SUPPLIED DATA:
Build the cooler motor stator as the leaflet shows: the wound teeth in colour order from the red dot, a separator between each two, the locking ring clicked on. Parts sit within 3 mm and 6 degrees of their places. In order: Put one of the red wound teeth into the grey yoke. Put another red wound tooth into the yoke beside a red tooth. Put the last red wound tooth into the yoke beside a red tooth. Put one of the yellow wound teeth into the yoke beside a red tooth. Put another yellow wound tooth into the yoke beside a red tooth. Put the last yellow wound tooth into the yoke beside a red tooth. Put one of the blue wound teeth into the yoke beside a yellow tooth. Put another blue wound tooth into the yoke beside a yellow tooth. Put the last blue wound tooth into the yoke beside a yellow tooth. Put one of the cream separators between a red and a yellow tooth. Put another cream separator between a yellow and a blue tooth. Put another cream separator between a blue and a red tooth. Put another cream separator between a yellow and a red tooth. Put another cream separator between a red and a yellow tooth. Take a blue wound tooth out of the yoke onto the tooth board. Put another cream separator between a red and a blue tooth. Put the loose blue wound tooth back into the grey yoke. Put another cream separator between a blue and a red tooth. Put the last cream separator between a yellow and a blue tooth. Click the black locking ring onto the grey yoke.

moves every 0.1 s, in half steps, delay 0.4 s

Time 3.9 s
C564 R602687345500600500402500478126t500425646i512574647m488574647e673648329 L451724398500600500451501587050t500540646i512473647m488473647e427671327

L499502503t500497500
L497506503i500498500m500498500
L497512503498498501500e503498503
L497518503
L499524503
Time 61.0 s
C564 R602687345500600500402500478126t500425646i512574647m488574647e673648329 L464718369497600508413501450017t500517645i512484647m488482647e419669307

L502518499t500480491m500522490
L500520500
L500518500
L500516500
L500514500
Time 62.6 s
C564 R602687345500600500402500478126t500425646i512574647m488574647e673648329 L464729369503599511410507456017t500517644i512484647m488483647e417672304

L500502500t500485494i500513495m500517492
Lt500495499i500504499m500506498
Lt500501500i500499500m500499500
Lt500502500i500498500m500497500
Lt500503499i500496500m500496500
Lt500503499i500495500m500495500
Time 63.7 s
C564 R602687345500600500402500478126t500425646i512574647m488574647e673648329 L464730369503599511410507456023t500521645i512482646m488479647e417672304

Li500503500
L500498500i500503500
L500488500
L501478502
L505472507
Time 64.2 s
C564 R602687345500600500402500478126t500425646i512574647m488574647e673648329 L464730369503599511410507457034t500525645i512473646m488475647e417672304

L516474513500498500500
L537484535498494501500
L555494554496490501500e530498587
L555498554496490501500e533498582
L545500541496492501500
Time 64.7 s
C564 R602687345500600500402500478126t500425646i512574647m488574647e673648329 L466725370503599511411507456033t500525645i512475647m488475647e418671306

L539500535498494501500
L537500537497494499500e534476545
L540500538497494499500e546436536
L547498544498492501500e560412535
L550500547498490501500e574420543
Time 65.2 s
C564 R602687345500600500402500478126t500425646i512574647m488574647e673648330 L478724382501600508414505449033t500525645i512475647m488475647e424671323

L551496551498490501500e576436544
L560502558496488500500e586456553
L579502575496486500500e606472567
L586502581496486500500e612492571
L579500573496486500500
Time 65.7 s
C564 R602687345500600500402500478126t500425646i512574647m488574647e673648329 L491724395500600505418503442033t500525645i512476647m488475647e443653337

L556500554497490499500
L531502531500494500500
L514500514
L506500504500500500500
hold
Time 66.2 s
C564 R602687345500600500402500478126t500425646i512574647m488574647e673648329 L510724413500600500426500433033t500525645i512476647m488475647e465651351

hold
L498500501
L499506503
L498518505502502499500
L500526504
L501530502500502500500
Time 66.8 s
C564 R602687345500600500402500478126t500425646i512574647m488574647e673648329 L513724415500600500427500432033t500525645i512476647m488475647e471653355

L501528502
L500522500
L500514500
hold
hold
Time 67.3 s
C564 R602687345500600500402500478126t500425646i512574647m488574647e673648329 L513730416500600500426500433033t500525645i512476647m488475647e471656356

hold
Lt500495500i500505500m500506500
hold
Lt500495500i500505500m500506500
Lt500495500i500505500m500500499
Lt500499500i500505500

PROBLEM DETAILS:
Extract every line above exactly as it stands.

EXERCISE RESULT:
Build the cooler motor stator as the leaflet shows: the wound teeth in colour order from the red dot, a separator between each two, the locking ring clicked on. Parts sit within 3 mm and 6 degrees of their places. In order: Put one of the red wound teeth into the grey yoke. Put another red wound tooth into the yoke beside a red tooth. Put the last red wound tooth into the yoke beside a red tooth. Put one of the yellow wound teeth into the yoke beside a red tooth. Put another yellow wound tooth into the yoke beside a red tooth. Put the last yellow wound tooth into the yoke beside a red tooth. Put one of the blue wound teeth into the yoke beside a yellow tooth. Put another blue wound tooth into the yoke beside a yellow tooth. Put the last blue wound tooth into the yoke beside a yellow tooth. Put one of the cream separators between a red and a yellow tooth. Put another cream separator between a yellow and a blue tooth. Put another cream separator between a blue and a red tooth. Put another cream separator between a yellow and a red tooth. Put another cream separator between a red and a yellow tooth. Take a blue wound tooth out of the yoke onto the tooth board. Put another cream separator between a red and a blue tooth. Put the loose blue wound tooth back into the grey yoke. Put another cream separator between a blue and a red tooth. Put the last cream separator between a yellow and a blue tooth. Click the black locking ring onto the grey yoke.

moves every 0.1 s, in half steps, delay 0.4 s

Time 3.9 s
C564 R602687345500600500402500478126t500425646i512574647m488574647e673648329 L451724398500600500451501587050t500540646i512473647m488473647e427671327

L499502503t500497500
L497506503i500498500m500498500
L497512503498498501500e503498503
L497518503
L499524503
Time 61.0 s
C564 R602687345500600500402500478126t500425646i512574647m488574647e673648329 L464718369497600508413501450017t500517645i512484647m488482647e419669307

L502518499t500480491m500522490
L500520500
L500518500
L500516500
L500514500
Time 62.6 s
C564 R602687345500600500402500478126t500425646i512574647m488574647e673648329 L464729369503599511410507456017t500517644i512484647m488483647e417672304

L500502500t500485494i500513495m500517492
Lt500495499i500504499m500506498
Lt500501500i500499500m500499500
Lt500502500i500498500m500497500
Lt500503499i500496500m500496500
Lt500503499i500495500m500495500
Time 63.7 s
C564 R602687345500600500402500478126t500425646i512574647m488574647e673648329 L464730369503599511410507456023t500521645i512482646m488479647e417672304

Li500503500
L500498500i500503500
L500488500
L501478502
L505472507
Time 64.2 s
C564 R602687345500600500402500478126t500425646i512574647m488574647e673648329 L464730369503599511410507457034t500525645i512473646m488475647e417672304

L516474513500498500500
L537484535498494501500
L555494554496490501500e530498587
L555498554496490501500e533498582
L545500541496492501500
Time 64.7 s
C564 R602687345500600500402500478126t500425646i512574647m488574647e673648329 L466725370503599511411507456033t500525645i512475647m488475647e418671306

L539500535498494501500
L537500537497494499500e534476545
L540500538497494499500e546436536
L547498544498492501500e560412535
L550500547498490501500e574420543
Time 65.2 s
C564 R602687345500600500402500478126t500425646i512574647m488574647e673648330 L478724382501600508414505449033t500525645i512475647m488475647e424671323

L551496551498490501500e576436544
L560502558496488500500e586456553
L579502575496486500500e606472567
L586502581496486500500e612492571
L579500573496486500500
Time 65.7 s
C564 R602687345500600500402500478126t500425646i512574647m488574647e673648329 L491724395500600505418503442033t500525645i512476647m488475647e443653337

L556500554497490499500
L531502531500494500500
L514500514
L506500504500500500500
hold
Time 66.2 s
C564 R602687345500600500402500478126t500425646i512574647m488574647e673648329 L510724413500600500426500433033t500525645i512476647m488475647e465651351

hold
L498500501
L499506503
L498518505502502499500
L500526504
L501530502500502500500
Time 66.8 s
C564 R602687345500600500402500478126t500425646i512574647m488574647e673648329 L513724415500600500427500432033t500525645i512476647m488475647e471653355

L501528502
L500522500
L500514500
hold
hold
Time 67.3 s
C564 R602687345500600500402500478126t500425646i512574647m488574647e673648329 L513730416500600500426500433033t500525645i512476647m488475647e471656356

hold
Lt500495500i500505500m500506500
hold
Lt500495500i500505500m500506500
Lt500495500i500505500m500500499
Lt500499500i500505500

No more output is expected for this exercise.